Hutton told the interviewing officers how Hamzah became ill the day before he died and she stayed up all night with him.

She said she went to a supermarket the next day intending to talk to a chemist about Hamzah.

But she said she got a call from her grown-up son Tariq after she arrived at the store, telling her to come back because Hamzah's eyes were rolling back into his head, so she got a taxi home.

Hutton told police that when she got home she picked Hamzah up and started mouth-to-mouth resuscitation on a bed.

"I just panicked," the defendant said.

"I didn't know what to do. Panic really took over.

"I held him for quite a long time. I put him in the cot until I could think about what to do."

Hutton said: "I was completely, completely numb. As each day went by, I just found it harder and harder to do anything about it."

Asked by interviewing officers why she did not seek medical assistance, Hutton said: "I'm not a doctor person. I have a fear of doctors and things like that."

In one of the interviews, Hutton said: "He wasn't being starved, he would starve himself."

She said: "He would not eat. He would refuse point blank to eat.

"I thought I could handle it, I could get to the top of it and it would be OK."

Hutton said: "Ever since he's been born he's been fussy with eating.

"I just thought I could make him OK. I always worried about him. I worried about him from the day he was born."

She added: "I was never a very happy child. He was quite a miserable child.

"That was just the way he was."

Hutton told officers: "He was given an adequate diet but he wouldn't eat it."

She agreed that in his last few months, Hamzah would mainly eat only bananas and milk.

Asked if this was a proper diet, she said: "I know they're not. It was all he would eat. At least it was something."

Hutton said she tried to feed him the nourishment drink Complan to build him up.

Asked if it worked, she told detectives: "Not really, otherwise he would be here, wouldn't he?"

The officers asked her repeatedly about how Hamzah died.

She said she tried heart message for about 10 minutes.

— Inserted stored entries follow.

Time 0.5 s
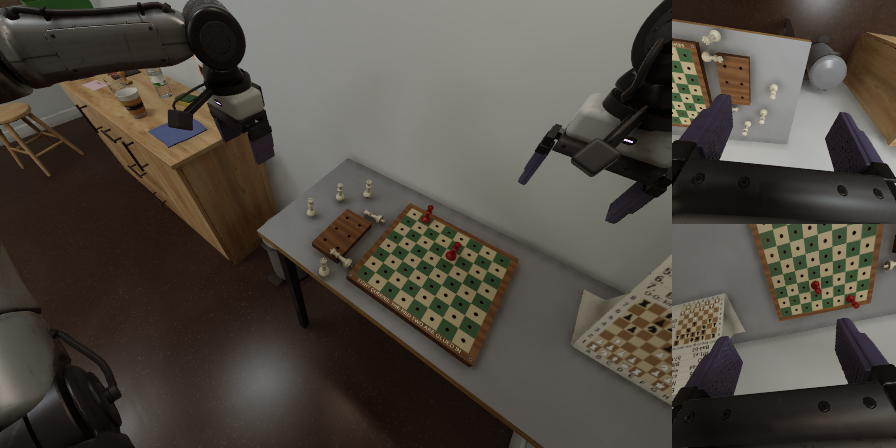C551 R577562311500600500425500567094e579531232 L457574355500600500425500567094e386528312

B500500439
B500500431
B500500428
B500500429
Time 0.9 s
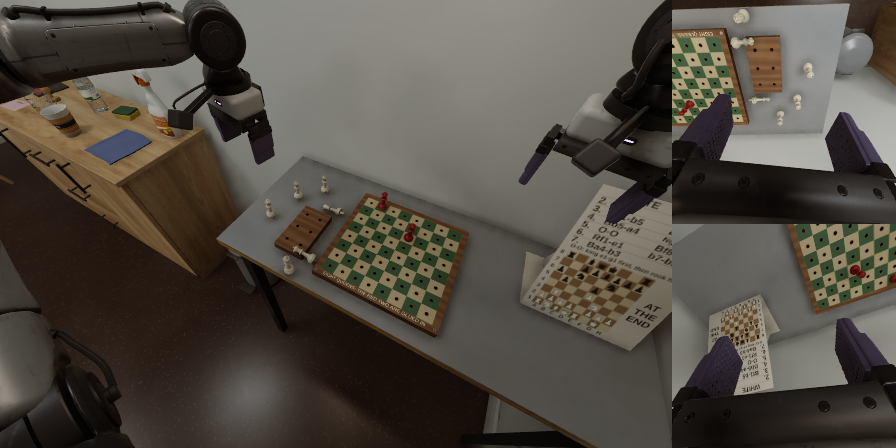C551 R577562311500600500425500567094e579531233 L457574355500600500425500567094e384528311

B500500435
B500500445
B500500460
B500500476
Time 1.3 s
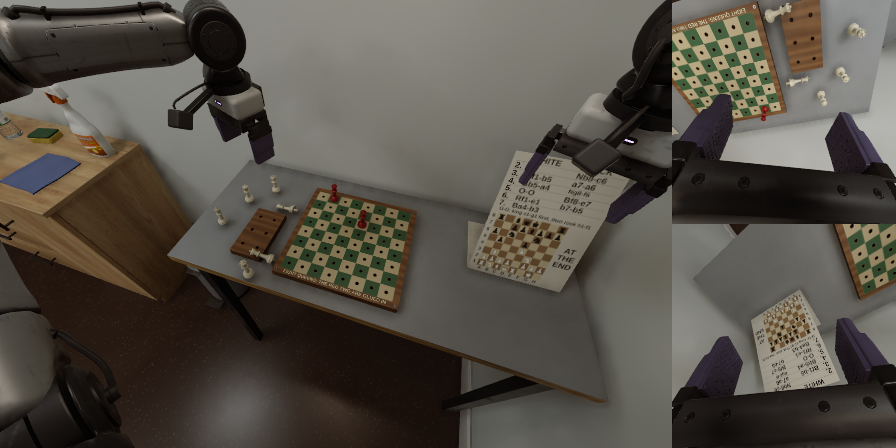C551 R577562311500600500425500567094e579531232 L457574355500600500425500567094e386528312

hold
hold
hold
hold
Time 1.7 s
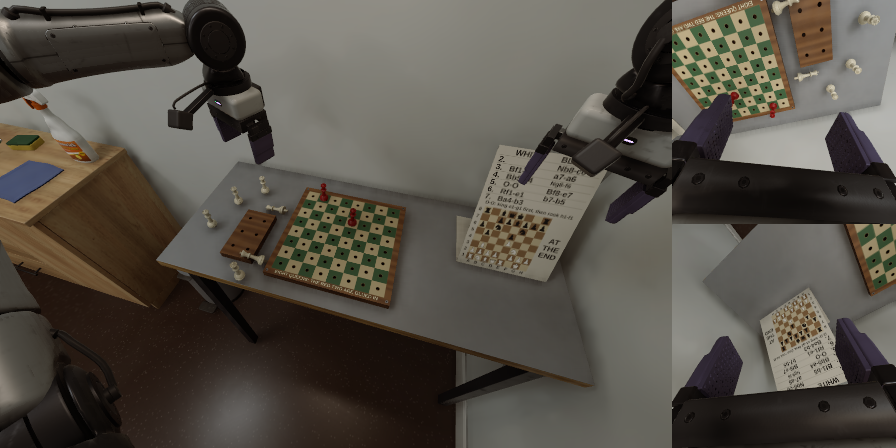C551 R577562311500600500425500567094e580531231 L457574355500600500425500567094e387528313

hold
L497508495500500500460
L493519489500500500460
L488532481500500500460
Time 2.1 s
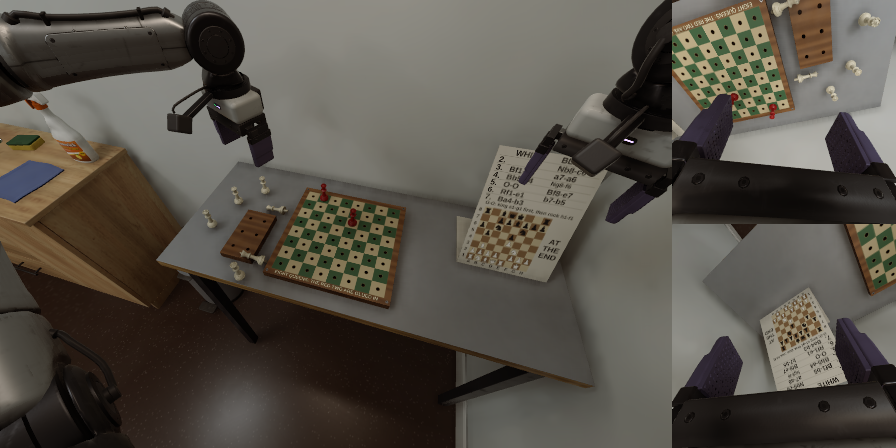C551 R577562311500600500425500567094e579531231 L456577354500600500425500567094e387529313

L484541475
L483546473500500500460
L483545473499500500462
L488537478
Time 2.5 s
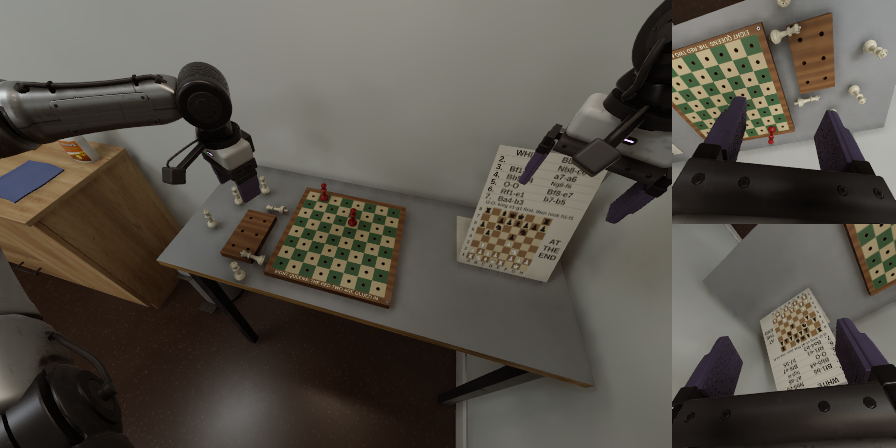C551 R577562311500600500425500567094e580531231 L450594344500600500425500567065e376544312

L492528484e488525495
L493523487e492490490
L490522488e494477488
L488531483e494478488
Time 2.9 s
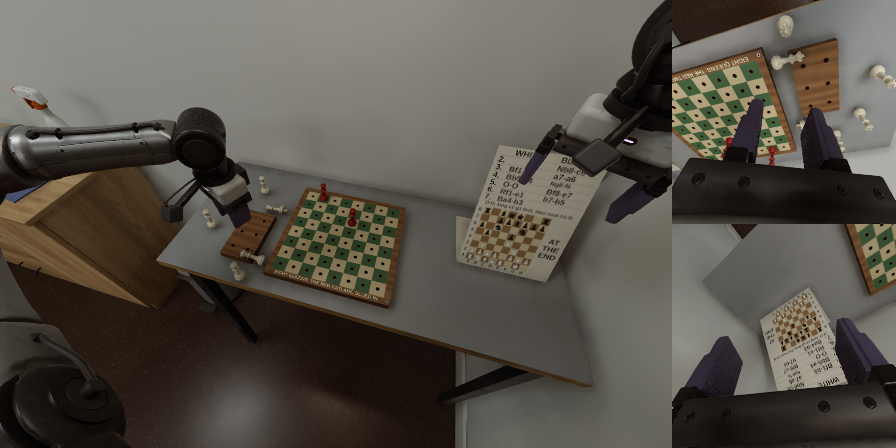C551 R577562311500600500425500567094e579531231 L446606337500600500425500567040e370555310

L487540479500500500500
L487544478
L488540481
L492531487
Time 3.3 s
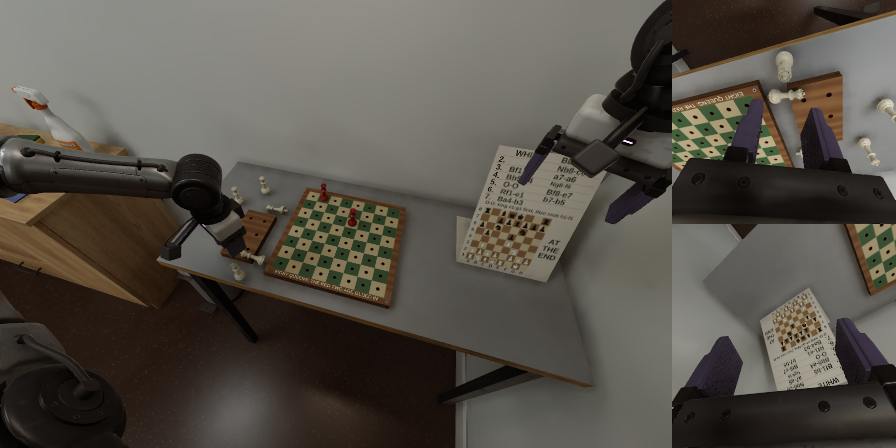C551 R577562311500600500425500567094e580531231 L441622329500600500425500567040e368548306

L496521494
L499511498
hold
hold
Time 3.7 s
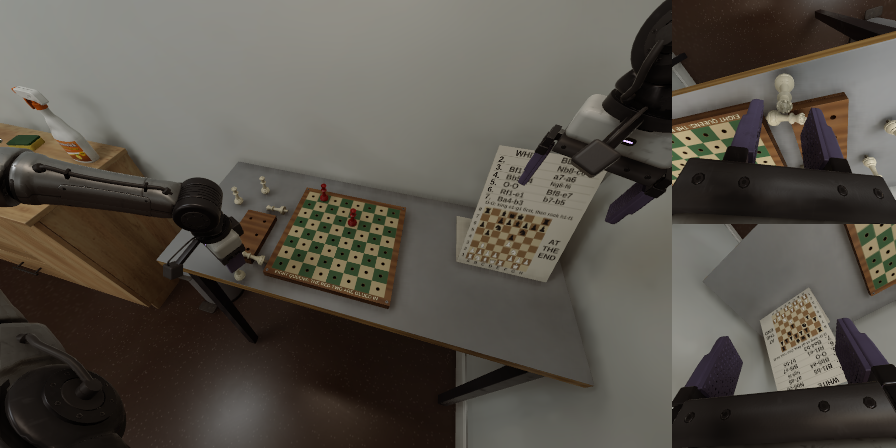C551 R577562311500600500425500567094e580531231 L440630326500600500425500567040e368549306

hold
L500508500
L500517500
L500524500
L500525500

"I picked him up and cried," she said. "I held him for a long time and then put him in his cot."

Hutton told officers how she put his Iggle Piggle toy in with him.

She recalled that the night before his death, her son said to her "I love you, mum. Are you alright, mum?" as she stroked his head.

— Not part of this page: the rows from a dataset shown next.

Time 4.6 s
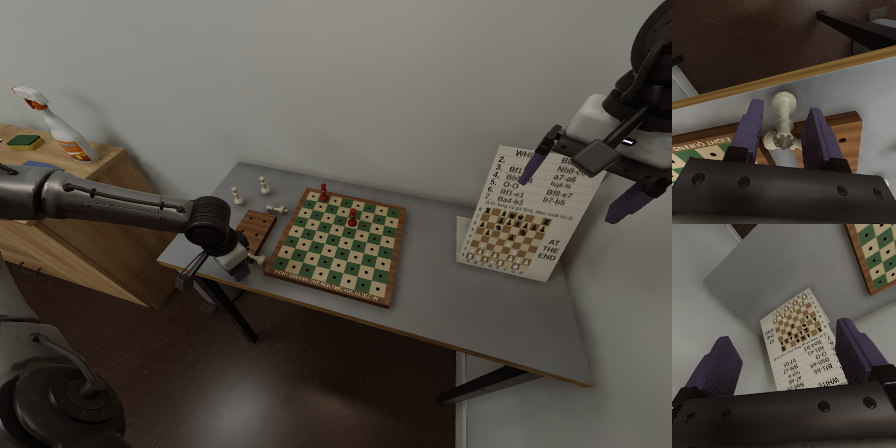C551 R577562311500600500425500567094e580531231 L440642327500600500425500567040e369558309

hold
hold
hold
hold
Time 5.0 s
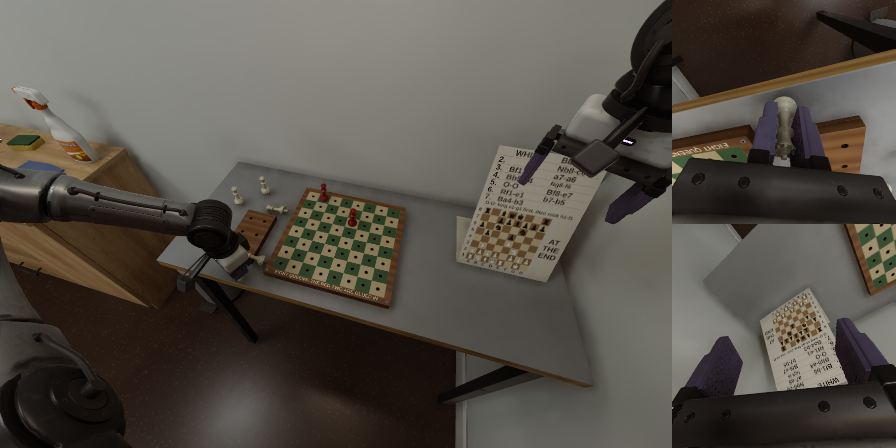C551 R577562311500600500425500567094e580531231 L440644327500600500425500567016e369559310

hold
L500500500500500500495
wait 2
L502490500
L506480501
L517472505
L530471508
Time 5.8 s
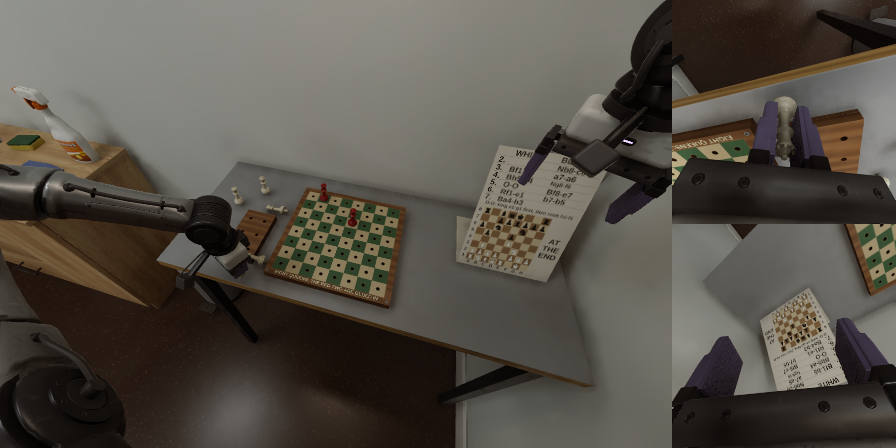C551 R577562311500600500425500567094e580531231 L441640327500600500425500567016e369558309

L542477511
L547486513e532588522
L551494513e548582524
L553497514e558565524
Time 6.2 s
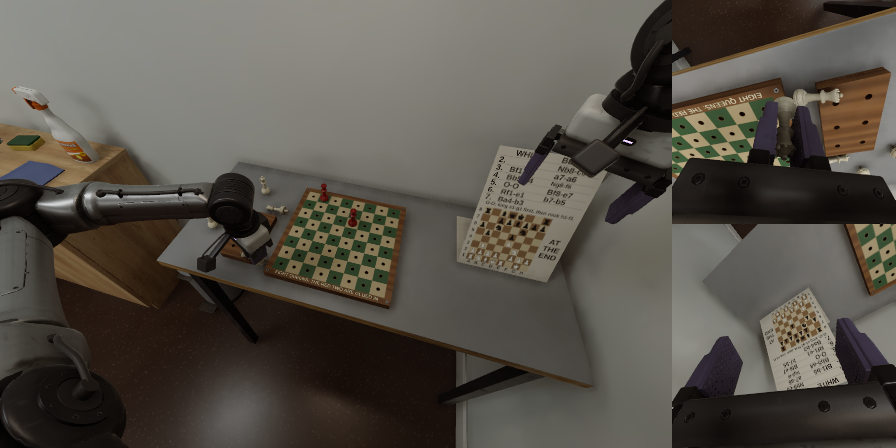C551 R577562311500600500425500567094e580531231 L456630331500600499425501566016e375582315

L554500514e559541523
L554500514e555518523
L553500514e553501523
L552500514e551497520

She said she did not sleep in the bedroom after that day and started to drink heavily - a litre of vodka a day.

Hutton said that before Hamzah's death everything at the house was "normal - perfect, really".

She said her home was "spotless" until her son died.

The jury was told calls were made to Pizza Hut and the Spicy Delight takeaway in the hours after Hamzah's death.

The court also heard Hutton continued to claim Hamzah's child benefit after his death.